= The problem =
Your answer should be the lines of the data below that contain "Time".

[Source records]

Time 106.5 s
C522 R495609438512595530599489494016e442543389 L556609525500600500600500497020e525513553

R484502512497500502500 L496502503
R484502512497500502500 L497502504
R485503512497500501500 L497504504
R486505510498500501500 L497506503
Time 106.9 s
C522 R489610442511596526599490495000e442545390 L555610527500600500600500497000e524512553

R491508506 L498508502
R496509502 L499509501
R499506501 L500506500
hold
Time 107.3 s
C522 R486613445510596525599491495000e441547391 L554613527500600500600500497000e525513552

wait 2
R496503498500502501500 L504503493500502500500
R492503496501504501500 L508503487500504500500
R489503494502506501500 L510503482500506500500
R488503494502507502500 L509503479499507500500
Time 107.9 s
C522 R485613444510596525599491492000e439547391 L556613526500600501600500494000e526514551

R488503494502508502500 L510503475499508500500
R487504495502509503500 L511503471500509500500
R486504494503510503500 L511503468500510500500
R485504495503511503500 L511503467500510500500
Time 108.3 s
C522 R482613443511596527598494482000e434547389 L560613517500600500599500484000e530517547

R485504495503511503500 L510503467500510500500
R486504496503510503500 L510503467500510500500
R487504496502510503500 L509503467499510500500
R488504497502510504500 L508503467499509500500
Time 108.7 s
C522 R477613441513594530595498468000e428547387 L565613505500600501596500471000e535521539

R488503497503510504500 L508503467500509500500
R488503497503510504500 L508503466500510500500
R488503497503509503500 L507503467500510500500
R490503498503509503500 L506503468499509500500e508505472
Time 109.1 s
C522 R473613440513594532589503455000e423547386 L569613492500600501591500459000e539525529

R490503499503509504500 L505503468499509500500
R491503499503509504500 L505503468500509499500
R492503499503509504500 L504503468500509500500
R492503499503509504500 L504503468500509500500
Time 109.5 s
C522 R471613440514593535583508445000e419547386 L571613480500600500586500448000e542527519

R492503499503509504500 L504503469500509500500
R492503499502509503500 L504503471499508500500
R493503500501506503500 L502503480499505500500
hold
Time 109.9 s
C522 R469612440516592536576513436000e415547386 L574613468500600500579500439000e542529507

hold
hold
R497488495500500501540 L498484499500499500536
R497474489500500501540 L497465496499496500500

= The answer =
Time 106.5 s
Time 106.9 s
Time 107.3 s
Time 107.9 s
Time 108.3 s
Time 108.7 s
Time 109.1 s
Time 109.5 s
Time 109.9 s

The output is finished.